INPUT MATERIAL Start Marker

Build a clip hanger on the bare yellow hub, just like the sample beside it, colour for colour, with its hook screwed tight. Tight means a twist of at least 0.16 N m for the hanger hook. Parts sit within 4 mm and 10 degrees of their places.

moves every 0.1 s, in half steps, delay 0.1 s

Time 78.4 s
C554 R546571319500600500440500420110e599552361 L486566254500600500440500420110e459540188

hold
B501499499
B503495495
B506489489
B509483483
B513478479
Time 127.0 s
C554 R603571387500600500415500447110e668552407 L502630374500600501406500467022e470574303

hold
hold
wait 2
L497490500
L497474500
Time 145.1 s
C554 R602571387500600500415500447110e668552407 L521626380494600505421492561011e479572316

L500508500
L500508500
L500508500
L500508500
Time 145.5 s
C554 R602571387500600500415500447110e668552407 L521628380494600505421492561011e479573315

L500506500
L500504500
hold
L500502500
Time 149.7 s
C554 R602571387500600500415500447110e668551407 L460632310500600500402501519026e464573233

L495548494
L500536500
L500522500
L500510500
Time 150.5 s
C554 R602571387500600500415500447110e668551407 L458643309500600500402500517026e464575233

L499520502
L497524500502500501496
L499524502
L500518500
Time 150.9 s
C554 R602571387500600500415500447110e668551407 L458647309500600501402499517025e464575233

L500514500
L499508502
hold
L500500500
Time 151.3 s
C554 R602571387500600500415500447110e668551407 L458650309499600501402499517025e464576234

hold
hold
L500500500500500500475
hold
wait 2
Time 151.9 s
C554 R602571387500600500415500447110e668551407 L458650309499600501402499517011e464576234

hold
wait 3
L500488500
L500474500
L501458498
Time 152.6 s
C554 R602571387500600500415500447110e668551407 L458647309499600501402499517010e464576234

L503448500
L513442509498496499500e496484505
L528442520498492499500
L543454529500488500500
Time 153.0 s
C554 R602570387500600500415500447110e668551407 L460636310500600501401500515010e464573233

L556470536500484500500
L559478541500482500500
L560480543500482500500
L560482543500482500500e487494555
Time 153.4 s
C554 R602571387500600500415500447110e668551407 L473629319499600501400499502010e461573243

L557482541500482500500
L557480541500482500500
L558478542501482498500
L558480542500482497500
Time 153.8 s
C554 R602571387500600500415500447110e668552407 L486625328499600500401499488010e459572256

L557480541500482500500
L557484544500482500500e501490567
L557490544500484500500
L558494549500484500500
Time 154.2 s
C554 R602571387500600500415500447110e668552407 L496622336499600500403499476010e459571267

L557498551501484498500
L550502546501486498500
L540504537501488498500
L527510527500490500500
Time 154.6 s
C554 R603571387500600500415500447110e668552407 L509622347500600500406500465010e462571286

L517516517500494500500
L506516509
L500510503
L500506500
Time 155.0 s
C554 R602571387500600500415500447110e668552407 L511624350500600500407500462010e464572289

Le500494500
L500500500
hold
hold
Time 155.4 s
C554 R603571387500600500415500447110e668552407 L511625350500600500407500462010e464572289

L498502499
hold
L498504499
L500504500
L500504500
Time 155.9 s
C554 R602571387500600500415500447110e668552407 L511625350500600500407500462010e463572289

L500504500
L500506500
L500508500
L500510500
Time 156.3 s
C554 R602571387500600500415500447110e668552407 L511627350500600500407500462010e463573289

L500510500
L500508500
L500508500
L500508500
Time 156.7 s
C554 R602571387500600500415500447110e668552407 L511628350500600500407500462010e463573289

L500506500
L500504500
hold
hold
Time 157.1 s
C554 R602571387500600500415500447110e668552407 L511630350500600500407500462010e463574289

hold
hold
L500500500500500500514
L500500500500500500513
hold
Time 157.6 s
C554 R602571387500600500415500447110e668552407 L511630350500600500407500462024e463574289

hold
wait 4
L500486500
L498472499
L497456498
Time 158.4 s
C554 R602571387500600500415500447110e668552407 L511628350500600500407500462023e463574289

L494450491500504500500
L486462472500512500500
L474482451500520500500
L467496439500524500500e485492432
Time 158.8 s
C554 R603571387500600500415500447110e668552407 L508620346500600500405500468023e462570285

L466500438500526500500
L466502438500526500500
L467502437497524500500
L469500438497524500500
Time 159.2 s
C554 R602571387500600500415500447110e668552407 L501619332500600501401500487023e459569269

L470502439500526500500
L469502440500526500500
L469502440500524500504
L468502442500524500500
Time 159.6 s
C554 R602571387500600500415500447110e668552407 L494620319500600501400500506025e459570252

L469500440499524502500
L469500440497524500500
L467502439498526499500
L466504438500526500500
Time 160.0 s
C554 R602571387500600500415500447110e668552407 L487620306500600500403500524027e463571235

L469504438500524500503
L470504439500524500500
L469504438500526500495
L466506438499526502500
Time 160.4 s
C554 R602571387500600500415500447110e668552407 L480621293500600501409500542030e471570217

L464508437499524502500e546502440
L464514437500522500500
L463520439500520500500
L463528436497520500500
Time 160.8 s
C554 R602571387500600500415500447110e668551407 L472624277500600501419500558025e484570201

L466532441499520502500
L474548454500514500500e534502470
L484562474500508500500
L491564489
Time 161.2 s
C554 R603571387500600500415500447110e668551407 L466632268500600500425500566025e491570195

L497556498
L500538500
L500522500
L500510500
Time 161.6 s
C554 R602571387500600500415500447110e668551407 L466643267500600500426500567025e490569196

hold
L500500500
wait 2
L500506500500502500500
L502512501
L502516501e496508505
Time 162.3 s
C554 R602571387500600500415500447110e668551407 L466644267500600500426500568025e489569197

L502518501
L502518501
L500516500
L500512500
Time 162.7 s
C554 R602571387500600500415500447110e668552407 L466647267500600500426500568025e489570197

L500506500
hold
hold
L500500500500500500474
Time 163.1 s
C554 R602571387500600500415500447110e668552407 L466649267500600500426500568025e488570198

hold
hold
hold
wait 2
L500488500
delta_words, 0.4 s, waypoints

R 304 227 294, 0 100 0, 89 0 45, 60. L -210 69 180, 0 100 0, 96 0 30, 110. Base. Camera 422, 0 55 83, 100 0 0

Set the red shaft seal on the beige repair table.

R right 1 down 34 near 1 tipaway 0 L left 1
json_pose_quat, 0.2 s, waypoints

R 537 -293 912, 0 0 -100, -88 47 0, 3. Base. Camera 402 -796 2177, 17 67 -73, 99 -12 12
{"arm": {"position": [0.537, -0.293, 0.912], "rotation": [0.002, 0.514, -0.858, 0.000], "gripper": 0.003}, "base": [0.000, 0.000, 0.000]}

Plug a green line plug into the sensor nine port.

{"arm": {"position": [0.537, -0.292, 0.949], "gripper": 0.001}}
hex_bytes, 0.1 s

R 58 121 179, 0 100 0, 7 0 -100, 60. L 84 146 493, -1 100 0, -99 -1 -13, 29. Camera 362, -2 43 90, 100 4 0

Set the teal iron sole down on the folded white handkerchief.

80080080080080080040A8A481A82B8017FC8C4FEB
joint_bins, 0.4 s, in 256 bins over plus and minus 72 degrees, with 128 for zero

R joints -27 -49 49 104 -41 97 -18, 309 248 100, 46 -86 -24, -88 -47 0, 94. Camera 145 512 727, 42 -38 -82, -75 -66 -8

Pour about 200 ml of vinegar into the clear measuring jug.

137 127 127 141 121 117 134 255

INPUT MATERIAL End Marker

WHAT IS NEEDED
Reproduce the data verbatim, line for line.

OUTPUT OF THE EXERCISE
Build a clip hanger on the bare yellow hub, just like the sample beside it, colour for colour, with its hook screwed tight. Tight means a twist of at least 0.16 N m for the hanger hook. Parts sit within 4 mm and 10 degrees of their places.

moves every 0.1 s, in half steps, delay 0.1 s

Time 78.4 s
C554 R546571319500600500440500420110e599552361 L486566254500600500440500420110e459540188

hold
B501499499
B503495495
B506489489
B509483483
B513478479
Time 127.0 s
C554 R603571387500600500415500447110e668552407 L502630374500600501406500467022e470574303

hold
hold
wait 2
L497490500
L497474500
Time 145.1 s
C554 R602571387500600500415500447110e668552407 L521626380494600505421492561011e479572316

L500508500
L500508500
L500508500
L500508500
Time 145.5 s
C554 R602571387500600500415500447110e668552407 L521628380494600505421492561011e479573315

L500506500
L500504500
hold
L500502500
Time 149.7 s
C554 R602571387500600500415500447110e668551407 L460632310500600500402501519026e464573233

L495548494
L500536500
L500522500
L500510500
Time 150.5 s
C554 R602571387500600500415500447110e668551407 L458643309500600500402500517026e464575233

L499520502
L497524500502500501496
L499524502
L500518500
Time 150.9 s
C554 R602571387500600500415500447110e668551407 L458647309500600501402499517025e464575233

L500514500
L499508502
hold
L500500500
Time 151.3 s
C554 R602571387500600500415500447110e668551407 L458650309499600501402499517025e464576234

hold
hold
L500500500500500500475
hold
wait 2
Time 151.9 s
C554 R602571387500600500415500447110e668551407 L458650309499600501402499517011e464576234

hold
wait 3
L500488500
L500474500
L501458498
Time 152.6 s
C554 R602571387500600500415500447110e668551407 L458647309499600501402499517010e464576234

L503448500
L513442509498496499500e496484505
L528442520498492499500
L543454529500488500500
Time 153.0 s
C554 R602570387500600500415500447110e668551407 L460636310500600501401500515010e464573233

L556470536500484500500
L559478541500482500500
L560480543500482500500
L560482543500482500500e487494555
Time 153.4 s
C554 R602571387500600500415500447110e668551407 L473629319499600501400499502010e461573243

L557482541500482500500
L557480541500482500500
L558478542501482498500
L558480542500482497500
Time 153.8 s
C554 R602571387500600500415500447110e668552407 L486625328499600500401499488010e459572256

L557480541500482500500
L557484544500482500500e501490567
L557490544500484500500
L558494549500484500500
Time 154.2 s
C554 R602571387500600500415500447110e668552407 L496622336499600500403499476010e459571267

L557498551501484498500
L550502546501486498500
L540504537501488498500
L527510527500490500500
Time 154.6 s
C554 R603571387500600500415500447110e668552407 L509622347500600500406500465010e462571286

L517516517500494500500
L506516509
L500510503
L500506500
Time 155.0 s
C554 R602571387500600500415500447110e668552407 L511624350500600500407500462010e464572289

Le500494500
L500500500
hold
hold
Time 155.4 s
C554 R603571387500600500415500447110e668552407 L511625350500600500407500462010e464572289

L498502499
hold
L498504499
L500504500
L500504500
Time 155.9 s
C554 R602571387500600500415500447110e668552407 L511625350500600500407500462010e463572289

L500504500
L500506500
L500508500
L500510500
Time 156.3 s
C554 R602571387500600500415500447110e668552407 L511627350500600500407500462010e463573289

L500510500
L500508500
L500508500
L500508500
Time 156.7 s
C554 R602571387500600500415500447110e668552407 L511628350500600500407500462010e463573289

L500506500
L500504500
hold
hold
Time 157.1 s
C554 R602571387500600500415500447110e668552407 L511630350500600500407500462010e463574289

hold
hold
L500500500500500500514
L500500500500500500513
hold
Time 157.6 s
C554 R602571387500600500415500447110e668552407 L511630350500600500407500462024e463574289

hold
wait 4
L500486500
L498472499
L497456498
Time 158.4 s
C554 R602571387500600500415500447110e668552407 L511628350500600500407500462023e463574289

L494450491500504500500
L486462472500512500500
L474482451500520500500
L467496439500524500500e485492432
Time 158.8 s
C554 R603571387500600500415500447110e668552407 L508620346500600500405500468023e462570285

L466500438500526500500
L466502438500526500500
L467502437497524500500
L469500438497524500500
Time 159.2 s
C554 R602571387500600500415500447110e668552407 L501619332500600501401500487023e459569269

L470502439500526500500
L469502440500526500500
L469502440500524500504
L468502442500524500500
Time 159.6 s
C554 R602571387500600500415500447110e668552407 L494620319500600501400500506025e459570252

L469500440499524502500
L469500440497524500500
L467502439498526499500
L466504438500526500500
Time 160.0 s
C554 R602571387500600500415500447110e668552407 L487620306500600500403500524027e463571235

L469504438500524500503
L470504439500524500500
L469504438500526500495
L466506438499526502500
Time 160.4 s
C554 R602571387500600500415500447110e668552407 L480621293500600501409500542030e471570217

L464508437499524502500e546502440
L464514437500522500500
L463520439500520500500
L463528436497520500500
Time 160.8 s
C554 R602571387500600500415500447110e668551407 L472624277500600501419500558025e484570201

L466532441499520502500
L474548454500514500500e534502470
L484562474500508500500
L491564489
Time 161.2 s
C554 R603571387500600500415500447110e668551407 L466632268500600500425500566025e491570195

L497556498
L500538500
L500522500
L500510500
Time 161.6 s
C554 R602571387500600500415500447110e668551407 L466643267500600500426500567025e490569196

hold
L500500500
wait 2
L500506500500502500500
L502512501
L502516501e496508505
Time 162.3 s
C554 R602571387500600500415500447110e668551407 L466644267500600500426500568025e489569197

L502518501
L502518501
L500516500
L500512500
Time 162.7 s
C554 R602571387500600500415500447110e668552407 L466647267500600500426500568025e489570197

L500506500
hold
hold
L500500500500500500474
Time 163.1 s
C554 R602571387500600500415500447110e668552407 L466649267500600500426500568025e488570198

hold
hold
hold
wait 2
L500488500
delta_words, 0.4 s, waypoints

R 304 227 294, 0 100 0, 89 0 45, 60. L -210 69 180, 0 100 0, 96 0 30, 110. Base. Camera 422, 0 55 83, 100 0 0

Set the red shaft seal on the beige repair table.

R right 1 down 34 near 1 tipaway 0 L left 1
json_pose_quat, 0.2 s, waypoints

R 537 -293 912, 0 0 -100, -88 47 0, 3. Base. Camera 402 -796 2177, 17 67 -73, 99 -12 12
{"arm": {"position": [0.537, -0.293, 0.912], "rotation": [0.002, 0.514, -0.858, 0.000], "gripper": 0.003}, "base": [0.000, 0.000, 0.000]}

Plug a green line plug into the sensor nine port.

{"arm": {"position": [0.537, -0.292, 0.949], "gripper": 0.001}}
hex_bytes, 0.1 s

R 58 121 179, 0 100 0, 7 0 -100, 60. L 84 146 493, -1 100 0, -99 -1 -13, 29. Camera 362, -2 43 90, 100 4 0

Set the teal iron sole down on the folded white handkerchief.

80080080080080080040A8A481A82B8017FC8C4FEB
joint_bins, 0.4 s, in 256 bins over plus and minus 72 degrees, with 128 for zero

R joints -27 -49 49 104 -41 97 -18, 309 248 100, 46 -86 -24, -88 -47 0, 94. Camera 145 512 727, 42 -38 -82, -75 -66 -8

Pour about 200 ml of vinegar into the clear measuring jug.

137 127 127 141 121 117 134 255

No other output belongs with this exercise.